ScholarGate
Assistant

PageRank and HITS Algorithms

PageRank and HITS are link-analysis algorithms that estimate the importance or authority of web pages from the structure of the hyperlink graph rather than from page content alone.

Definition

PageRank assigns each page a query-independent importance score equal to its stationary probability under a random surfer who follows outgoing links with a damping probability and teleports otherwise, while HITS computes, for a query-dependent subgraph, authority scores for pages with valuable content and hub scores for pages that link to good authorities, each reinforcing the other.

Scope

This topic covers the two foundational link-analysis algorithms: PageRank, a query-independent measure of page importance based on a random-surfer model with teleportation, and HITS, a query-dependent scheme that computes mutually reinforcing hub and authority scores. It treats the underlying random-walk and eigenvector formulations, the role of damping and teleportation, convergence, and topic-sensitive variants.
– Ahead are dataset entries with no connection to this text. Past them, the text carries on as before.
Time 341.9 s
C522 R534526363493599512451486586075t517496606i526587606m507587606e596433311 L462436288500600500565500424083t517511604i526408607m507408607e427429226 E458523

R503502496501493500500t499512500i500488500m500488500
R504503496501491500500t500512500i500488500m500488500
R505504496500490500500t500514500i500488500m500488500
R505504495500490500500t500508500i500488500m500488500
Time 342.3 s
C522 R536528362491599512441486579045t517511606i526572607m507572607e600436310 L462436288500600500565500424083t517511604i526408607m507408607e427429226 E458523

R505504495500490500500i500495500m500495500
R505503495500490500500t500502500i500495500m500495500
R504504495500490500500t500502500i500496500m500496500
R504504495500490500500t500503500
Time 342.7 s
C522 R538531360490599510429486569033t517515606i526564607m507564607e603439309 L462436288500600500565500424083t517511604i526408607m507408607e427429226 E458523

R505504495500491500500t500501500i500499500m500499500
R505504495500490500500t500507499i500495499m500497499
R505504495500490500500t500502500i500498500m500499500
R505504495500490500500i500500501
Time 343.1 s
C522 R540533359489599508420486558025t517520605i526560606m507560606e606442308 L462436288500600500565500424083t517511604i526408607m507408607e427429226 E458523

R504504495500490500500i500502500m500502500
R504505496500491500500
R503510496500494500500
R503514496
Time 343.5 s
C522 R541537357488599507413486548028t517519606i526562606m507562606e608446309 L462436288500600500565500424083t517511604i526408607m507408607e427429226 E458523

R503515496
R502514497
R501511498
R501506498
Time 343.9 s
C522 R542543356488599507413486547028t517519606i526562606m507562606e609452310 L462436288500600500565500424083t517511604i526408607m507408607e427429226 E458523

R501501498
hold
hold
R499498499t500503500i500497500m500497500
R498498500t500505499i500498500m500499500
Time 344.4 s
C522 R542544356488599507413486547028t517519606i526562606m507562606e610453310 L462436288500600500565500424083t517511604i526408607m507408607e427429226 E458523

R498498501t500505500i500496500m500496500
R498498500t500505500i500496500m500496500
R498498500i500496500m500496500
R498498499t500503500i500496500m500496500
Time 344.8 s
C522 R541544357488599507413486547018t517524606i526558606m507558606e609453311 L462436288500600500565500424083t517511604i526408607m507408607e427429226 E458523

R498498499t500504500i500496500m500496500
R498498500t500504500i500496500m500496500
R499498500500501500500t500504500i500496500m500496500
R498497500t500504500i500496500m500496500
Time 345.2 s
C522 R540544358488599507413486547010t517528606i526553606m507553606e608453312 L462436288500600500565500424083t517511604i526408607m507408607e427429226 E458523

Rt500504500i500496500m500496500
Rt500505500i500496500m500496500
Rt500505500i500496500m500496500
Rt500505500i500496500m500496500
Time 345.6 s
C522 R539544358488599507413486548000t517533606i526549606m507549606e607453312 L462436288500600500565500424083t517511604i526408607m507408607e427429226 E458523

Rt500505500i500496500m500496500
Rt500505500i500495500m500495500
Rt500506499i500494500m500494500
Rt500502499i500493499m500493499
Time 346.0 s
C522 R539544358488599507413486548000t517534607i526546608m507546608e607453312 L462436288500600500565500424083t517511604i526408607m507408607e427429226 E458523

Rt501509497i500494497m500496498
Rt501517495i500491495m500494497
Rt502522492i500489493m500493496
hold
It excludes how these scores are combined with text features into a final ranking, which belongs to web search ranking.

Core questions

  • How does the random-surfer model define PageRank as a stationary distribution?
  • Why is a damping or teleportation factor needed for PageRank to be well defined?
  • How do hub and authority scores in HITS reinforce each other?
  • How are these scores computed iteratively, and when do they converge?
  • How do PageRank and HITS differ in being query-independent versus query-dependent?

Key concepts

  • PageRank
  • random-surfer model
  • damping factor and teleportation
  • stationary distribution / principal eigenvector
  • HITS
  • hubs and authorities
  • query-independent vs. query-dependent scoring
  • power iteration and convergence

Key theories

PageRank random-surfer model
Modeling a surfer who follows links with probability equal to a damping factor and otherwise jumps to a random page yields a Markov chain whose unique stationary distribution scores pages by long-run visitation, giving a stable, query-independent importance measure.
HITS hubs and authorities
Within a query-focused subgraph, HITS assigns each page an authority score proportional to the hub scores of pages linking to it and a hub score proportional to the authority scores of pages it links to, computed by iterating these mutually reinforcing relations to convergence.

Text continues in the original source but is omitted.